From: C.Bottelier <c.bottelier@ITsec.nl>
Date: Tue, 07 Jan 2003 09:15:27 +0100
Message-ID: <3E1A8C9F.6D53C809@ITsec.nl>
To: Ian Hickson <ian@hixie.ch>
CC: Andrew Clover <and@doxdesk.com>, "www-style@w3.org" <www-style@w3.org>, Bert Bos <Bert.Bos@sophia.inria.fr>

Ian Hickson wrote:
> > From a security point of view, allowing links to active content in styles is
> > dangerous. Stylesheets are expected by many to be free of active content,
> > and are allowed in places such as user-submitted content, HTML e-mail etc.
> 
> This is a very valid concern, and is very much of interest to me.
> 
> There are several possible solutions.
> 
> One is to suggest to the XML team that a new attribute be introduced,
> xml:scripting or some such, which could indicate that everything from that
> element and deeper should be unable to execute associated script.

<snip />

> Another possible solution is to introduce some way of overriding style at
> a higher level, so that embedding content could force 'binding' to 'none'
> on the element and all its children.

<snip />
 
> I don't see XBL as introducing a larger security hole -- in fact I see its
> standardisation as bringing to the table a problem which has been ignored
> for too long.

That there is a standardized way to to change the behaviour of the
widgets
is a great thing, one of the side effects is that it introduces yet
another
security hole.
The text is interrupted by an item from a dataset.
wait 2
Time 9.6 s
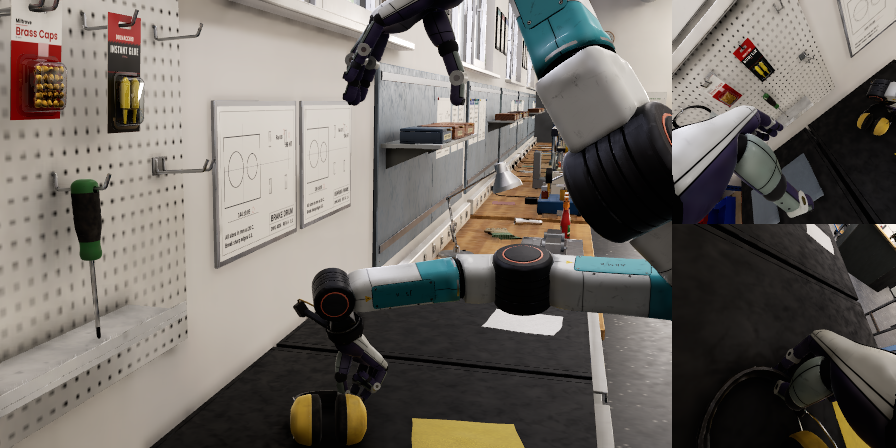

However there is a slight difference between (most)
existing
ones and this new XBL hole.

(Most) previous standards (some more or less) provide a much clearer way
how to patch it (like disable ... script) With XBL the choice is to
disable XBL entirely, or only its scripting capability. The latter would
be
preferred, but due the way XBL is intended (or to be used) this could
pose
risk. This risk being the changed behaviour to rely on the scripting,
or in put other words if the scripting behaviour is disabled the changed
behaviour of a widget would be unclear or dysfunctional to the users
point of
view.

It would / could be the task of the W3C to not make only the XBL
recommendation, but also define how, where, and what should be disabled
of the functionality of XBL by the UA. This to prevent non functional
XBL when security is set to a strict model in the UA.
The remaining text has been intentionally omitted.